Nothing creates a larger brick wall to genealogy research than a foreign language. Documents brought with immigrants were written in their native languag and when that language continues to be used for several generations after arrival in this country, you will run into the language barrier a lot sooner in your research than you expected. This is what happened to me.
Most of my ancestral lines lived in or had regular contact with Baltimore City, Maryland. Many came from Germany. So many people of German ancestry lived in Baltimore that there were private and public German schools and a German newspaper.

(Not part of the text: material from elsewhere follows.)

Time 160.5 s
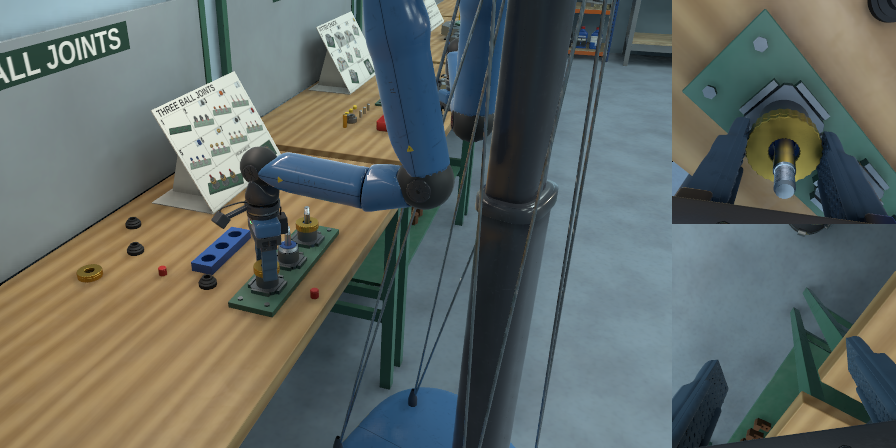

Under these conditions, German was still being spoken, written and read by my ancestors well into the mid 1900s.
The first records I encountered in German were those of Zion Lutheran Church in Baltimore. The volunteer kindly translated the records for me and, more importantly, interpreted the handwriting. But then, a cousin sent me an article about our 3G Grandfather from Baltimore’s German newspaper, Der Deutsche Correspondent. I speak a second language and it is not German. But we were never going to what this article said if I didn’t take a crack at it.

The typeface used in the old German newspaper was so ornate that I had trouble figuring out which letters they were. I scoured the Internet and found a blog post with the typeface to letter comparison. [1] Once I could write out some of the text, I could try Google Translate to get a sense of what the article was about.
Im altern von 47 Jahren ist am Samstag in seiner Wohnung, Nr. 609, West Cross strausse, Hr Johann Michael Niclas nach lanrem kransettlager verschieden.
"In the age of 47 on Saturday in his apartment, No. 609, West Cross Street, Mr. Johann Michael Niclas is different according to lanrem craneset storage."
Even with this translation hachet job, we know where Johann lived and his age. The latter part of the sentence requires another review of the typeface. This is time consuming but very do-able. When I started, translating such an article took me an hour. It takes around fifteen minutes now. And, if you speak a second language, compare the translation to English to the translation to the second language.
Im altern von 47 Jahren ist am Samstag in seiner Wohnung, Nr. 609, West Cross strausse, Hr Johann Michael Niclas nach lanrem kransettlager verschieden.
"A la edad de 47 años el sábado en su apartamento, No. 609, West Cross Street, el Sr. Johann Michael Niclas es diferente según el almacenamiento del juego de grúas lanrem."
The clarification I get is in the translation of the opening phrase; At the age rather than In the age as Google had translated it. We did not need the comparison for this correction. However, there are many that are less obvious than this one.
Now, I will stop and look at a translation dictionary to double check the meaning of verschieden which I am sure that I am spelling correctly. It means different or various. In both the Spanish and the English it translated to storage due, likely, to the misspelling of the two previous words lanrem and kransettlager.
Let’s work on those words now. Do any of the letters look like another letter in a word that has been successfully translated? Run a few variants through the translation dictionary. I tried kranfenlager and the dictionary suggested Krankenlager or sickbed. That seems correct. I add an umlaut to the word länrem and I am going to revisit verschieden. I see that in another translation dictionary that verschieden can sometimes mean passed away. Remember, we are translating German from the late 1800s and archaic uses of words need to be explored.
Finally, here is our translation with a couple of manual corrections:
At the age of 47, Mr. Johann Michael Niclas in his apartment, No. 609, West Cross Street, passed away on Saturday after a long hospital stay.